Вздыхаю. Смиряюсь с поражением и старательно улыбаюсь:
– Только если хотите сами. Это жест дружбы и доброй воли.
Он задумывается. До побелевших костяшек впивается в край стола.
– То есть, Торий тоже мне купил подарок?
– Уверена. Виктор любит делать сюрпризы.
– То-то и помню, – уже смягчаясь, говорит Ян, но столешницу не выпускает, – что пару дней назад встретил его растерянного. Он что-то прятал.

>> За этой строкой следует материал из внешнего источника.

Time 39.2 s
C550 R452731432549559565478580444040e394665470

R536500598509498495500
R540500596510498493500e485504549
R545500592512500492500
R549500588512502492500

Прыскаю в кулак. Ян вздрагивает. Успокаиваю:
– Представила картину и узнала Виктора.
Ян, наконец, отпускает стол.
– Вы присаживайтесь, – указывает на кресло у окна. – Раз уж пришли в гости с подарками – я должен угостить вас чаем.
– Ян, перестаньте повторять "должен". Только, если вы хотите. Если же нет, и я мешаю вам, – киваю на заваленный бумагами стол, – то я лучше пойду.
– Не мешаете, – он собирает бумаги и засовывает в ящик стола, – оставайтесь.
Затем лезет в корзину, вынимает коробку с кексами (хорошо, хоть не рассыпались) и набор. Последний – вертит и с любопытством рассматривает. Проводит пальцами по чуть шершавой бумаге. Достаёт мелки пастели, пробудет несколько цветов. И по-хозяйски убирает в стол.
– Понравилось? – интересуюсь, потому что он сам никак не комментирует подарок.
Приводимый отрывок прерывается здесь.